Again, the government is very short in this aspect. Once they’re rescued, the big issue is where to place them when they’re in this process. Home shortage and places, Catholic charities used to house a lot of places but there is a tremendous shortage in the United States where we’re going to put these women while they’re in the adjudication process. Just because they’re rescued, now you’ve got a bigger thing going. You’ve got the legal aspect going. You’ve got all this litigation. Then you have dealing with their issues, their psychological issues, their emotional issues, their financial issues.


Again, this is where we see the faith community also. We’ve been fortunate enough and Michael will probably take a minute to talk about a home that we are about ready to launch for this purpose. This will give the comfort for these rescued people while they are in this process because it can be long and drawn out.


Dr. Darrell Bock
Before we talk about the home, let me go back and recover something. One of the ways in which I suspect that someone who’s being trafficked is trapped is, in the midst of supposedly paying off a debt or whatever it is that’s going on, there are a lot of drugs and stuff like that that goes on as a part of this. It also traps them so that they feel like they can be cornered with the idea of if you turn yourself in they’re going to trap you on drug charges and this kind of stuff. You’re going to be put in jail. You don’t want to turn yourself in. Is that the kind of thing that happens that keeps someone trapped in this situation, Mike?
Mike Bartel
Yeah, that’s definitely one of many things that happen. One thing we noticed over the years is, we’ve worked with this almost 11, 12 years now full time, is the old narrative was girl turns to prostitution to pay for their drug habit. So, drug dealers became opportunistic in being able to make money both off drugs and off the prostitution piece, which still happens because of their addiction.

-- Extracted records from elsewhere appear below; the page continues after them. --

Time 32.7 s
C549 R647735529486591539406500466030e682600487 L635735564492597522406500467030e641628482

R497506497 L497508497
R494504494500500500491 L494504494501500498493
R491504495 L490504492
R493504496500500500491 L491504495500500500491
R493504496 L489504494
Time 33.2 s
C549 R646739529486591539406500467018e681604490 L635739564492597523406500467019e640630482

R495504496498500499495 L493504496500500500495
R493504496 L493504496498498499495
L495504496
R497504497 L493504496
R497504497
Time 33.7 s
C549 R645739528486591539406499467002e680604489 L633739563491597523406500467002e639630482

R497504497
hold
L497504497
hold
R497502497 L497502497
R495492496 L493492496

I’d like to point out right away that by federal law that also falls under something you could prosecute for human trafficking. If somebody takes or exploits an addicted girl or boy or man, whatever, in their addiction exploits them that becomes part of the human trafficking law as well.


More times than not, what they’re finding are the drugs come after the exploitation. They turn to drugs to self-medicate because of what their lives have become, what they’re forced to do, being raped multiple times a day like they are. It just becomes a vicious cycle and the drugs can definitely play a part in that.


Oftentimes, girls, boys and men are asked to perform other crimes that then the exploiter uses to put them on the hook for, even though they were put up to it by their pimp, by their trafficker. So, it just becomes a vicious cycle, as Darlene said, they don’t trust law enforcement already and if they’ve got their own rap sheet or multiple arrests that have happened for other things in the past, it just keeps them more and more tied to their exploiter.